Eine alte Kiste thront auf dem Tisch. "Sie ist gerade angekommen", sagt Gerhard Seitz und hebt vorsichtig den Deckel. Er kramt ein paar Fotos und Hefte heraus. Wie sich herausstellt, das Tagebuch eines deutschen Varieté-Künstlers, der in den 30er Jahren eine kleine Berühmtheit war. Nach seinem Tod landete die Kiste auf einem Berliner Flohmarkt. Jemand hatte den ganzen Krempel gekauft und dann Gerhard Seitz geschickt.
Seitz ist Projektleiter des Deutschen Tagebucharchivs von Emmendingen, einer Kleinstadt im Schwarzwald. "Wir erhalten oft solche Fundstücke", kommentiert er. Seitdem Frauke von Troschke 1998 das Archiv gegründet hat, trudeln Jahr für Jahr mehr als 200 Tagebücher ein, selbst von noch quicklebendigen Menschen. Die Tagebücher müssen zwei Kriterien erfüllen: Sie müssen auf Deutsch verfasst und unveröffentlicht sein.
In drei düsteren Räumen des alten Rathauses von Emmendingen lagert die beeindruckende Sammlung von Heften, Notiz- und Tagebüchern. Manche davon professionell gebunden. Das älteste Dokument — ein buntes Reisetagebuch, dessen Autor sich vor allem für Figuren der jungen Frauen interessiert, denen er begegnet — datiert aus dem 19. Jahrhundert. Die beeindruckendsten Schriften sind Kriegsberichte. "Manchmal schickt jemand Hefte, in denen er von den schlimmen Dingen erzählt, die er im Krieg getan hat", erzählt Seitz. "Es sind Menschen, die es nicht wagen, davon zu reden, aber es trotzdem überliefert wissen wollen."
Geschichte, nicht nur königliche Memoiren
Von Troschke schuf das Archiv nach einem Besuch des Archivs der kleinen italienischen Stadt Pieve Santo Stefano, das 1984 entstand. Dort kann jeder seine Lebenserinnerungen abliefern, mit der Versicherung, dass sie dort gut aufbewahrt.

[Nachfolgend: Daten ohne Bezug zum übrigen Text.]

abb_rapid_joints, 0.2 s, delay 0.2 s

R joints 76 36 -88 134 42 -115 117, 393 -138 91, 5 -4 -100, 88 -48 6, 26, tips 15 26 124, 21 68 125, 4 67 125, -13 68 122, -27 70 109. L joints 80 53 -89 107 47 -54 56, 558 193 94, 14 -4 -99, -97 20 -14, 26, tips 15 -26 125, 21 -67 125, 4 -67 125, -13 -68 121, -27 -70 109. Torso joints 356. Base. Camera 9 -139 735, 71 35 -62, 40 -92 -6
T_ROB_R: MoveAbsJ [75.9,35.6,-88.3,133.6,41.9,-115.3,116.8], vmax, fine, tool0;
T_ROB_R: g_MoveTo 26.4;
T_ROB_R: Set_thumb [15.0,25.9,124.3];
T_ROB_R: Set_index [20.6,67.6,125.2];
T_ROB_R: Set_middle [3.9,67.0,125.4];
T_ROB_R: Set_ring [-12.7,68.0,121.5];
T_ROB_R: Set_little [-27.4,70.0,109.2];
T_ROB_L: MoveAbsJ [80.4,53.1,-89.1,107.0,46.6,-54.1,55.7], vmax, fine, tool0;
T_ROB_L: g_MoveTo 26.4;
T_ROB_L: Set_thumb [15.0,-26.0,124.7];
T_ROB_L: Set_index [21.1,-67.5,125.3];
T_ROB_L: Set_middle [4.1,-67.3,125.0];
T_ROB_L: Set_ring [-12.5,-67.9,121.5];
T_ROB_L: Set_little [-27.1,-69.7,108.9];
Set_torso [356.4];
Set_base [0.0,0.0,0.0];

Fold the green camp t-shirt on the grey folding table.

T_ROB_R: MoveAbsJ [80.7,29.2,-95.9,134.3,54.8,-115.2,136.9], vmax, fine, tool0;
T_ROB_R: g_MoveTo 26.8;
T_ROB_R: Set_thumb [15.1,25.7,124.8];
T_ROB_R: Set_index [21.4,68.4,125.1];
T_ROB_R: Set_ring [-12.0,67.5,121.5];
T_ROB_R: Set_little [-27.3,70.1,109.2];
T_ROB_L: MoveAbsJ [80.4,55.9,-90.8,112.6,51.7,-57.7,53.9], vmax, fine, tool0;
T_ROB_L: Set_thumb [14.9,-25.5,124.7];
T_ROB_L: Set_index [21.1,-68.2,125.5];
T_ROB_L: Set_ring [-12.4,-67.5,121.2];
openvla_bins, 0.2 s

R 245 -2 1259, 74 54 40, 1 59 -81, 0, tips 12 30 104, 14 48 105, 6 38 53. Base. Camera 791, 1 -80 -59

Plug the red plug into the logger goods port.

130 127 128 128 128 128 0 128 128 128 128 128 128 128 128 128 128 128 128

Die italienischen Gründer des Archivs waren der Meinung, dass nicht nur Könige, Generäle oder Politiker Geschichte schreiben, sondern auch normale Menschen. "Diese autobiographischen Schriften machen Geschichte konkret", meint Seitz. "Man hat seit eh und je Tagebücher gesammelt, aber es handelte sich dabei fast immer um Berühmtheiten, Schriftsteller oder Politiker. Was uns am Herzen liegt, sind die Erfahrungen vom Ottonormalverbraucher."
Auch in Frankreich gibt es ein Tagebucharchiv. 1992 organisierte die öffentliche Bibliothek von Nyon [ein Städtchen in der Schweiz am Genfer See] eine Ausstellung von Tagebüchern und unveröffentlichten Briefwechseln. Einer der Initiatoren der Ausstellung, Philippe Lejeune, gründete im selben Jahr die Association pour le Patrimoine autobiographique(APA), das in der Stadtbibliothek von Ambérieu-en-Bugey unweit von Lyon, Tagebücher konserviert.
Anne Frank und eine Schar Unbekannter
Und in den Niederlanden? 1994 forderte der damalige Bildungsminister auf Radio Oranje die Menschen auf, ihre persönlichen Erfahrungsberichte aufzubewahren. Seine Absicht war dieselbe wie die von Troschke oder Lejeune. 1946 bat das Institut für Kriegsdokumentation(NIOD) die Bevölkerung, ihm Tagebücher, Briefe und Photos aus Kriegszeiten zu überlassen. Tausende von Menschen folgten dem Aufruf. Seither besitzt das Institut eine einmalige Sammlung von Kriegsberichten — die Tagebücher der Anne Frank aber auch Dokumente unzähliger Unbekannter.
Im Institut zur Geschichte der Frauen (ALETTA) kann man ebenfalls Tagebücher finden. Schriften von vor 1918 werden in der Erasmus-Universität von Rotterdam konserviert. Aber nehmen wir einmal an, dass Sie ein Tagebuch aus der Zeit nach 1918 oder ohne jeden Bezug zum Krieg oder zum Feminismus besitzen. Wo können sie es in Sicherheit aufbewahren lassen? Anders gefragt: Wo gibt es in den Niederlanden ein Tagebucharchiv? Nirgends. Schade.